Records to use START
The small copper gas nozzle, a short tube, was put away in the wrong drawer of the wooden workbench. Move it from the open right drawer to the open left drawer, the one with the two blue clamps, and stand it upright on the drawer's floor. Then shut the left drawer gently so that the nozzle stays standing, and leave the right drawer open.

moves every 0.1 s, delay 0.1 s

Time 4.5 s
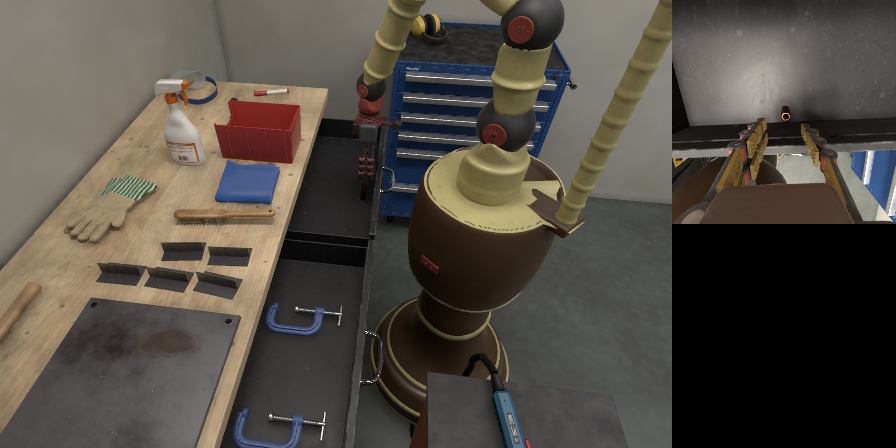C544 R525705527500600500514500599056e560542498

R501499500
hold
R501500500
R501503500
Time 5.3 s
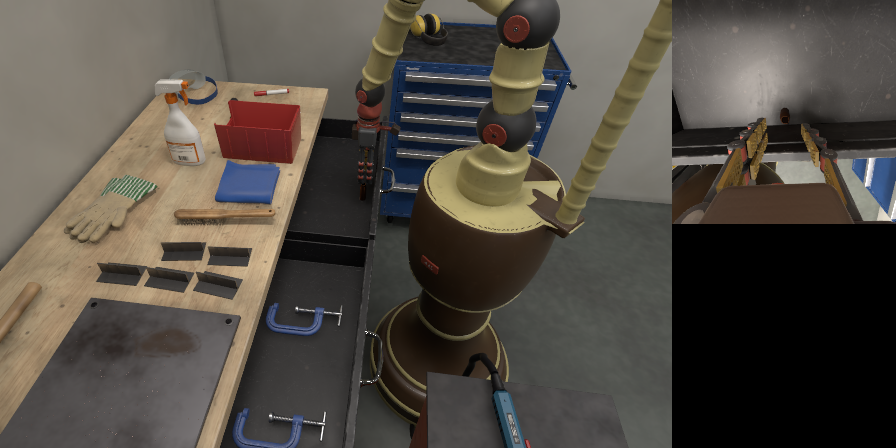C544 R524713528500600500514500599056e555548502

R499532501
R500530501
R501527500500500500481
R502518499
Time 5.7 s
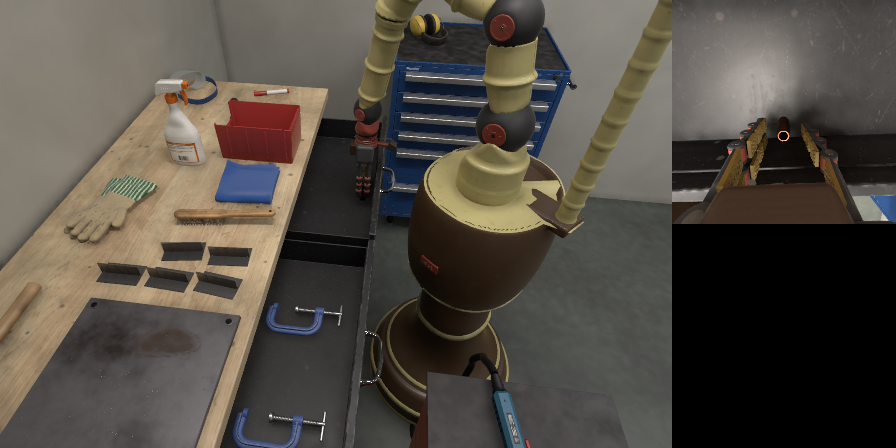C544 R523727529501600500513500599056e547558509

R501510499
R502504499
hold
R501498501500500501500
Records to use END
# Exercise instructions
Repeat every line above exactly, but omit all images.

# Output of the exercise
The small copper gas nozzle, a short tube, was put away in the wrong drawer of the wooden workbench. Move it from the open right drawer to the open left drawer, the one with the two blue clamps, and stand it upright on the drawer's floor. Then shut the left drawer gently so that the nozzle stays standing, and leave the right drawer open.

moves every 0.1 s, delay 0.1 s

Time 4.5 s
C544 R525705527500600500514500599056e560542498

R501499500
hold
R501500500
R501503500
Time 5.3 s
C544 R524713528500600500514500599056e555548502

R499532501
R500530501
R501527500500500500481
R502518499
Time 5.7 s
C544 R523727529501600500513500599056e547558509

R501510499
R502504499
hold
R501498501500500501500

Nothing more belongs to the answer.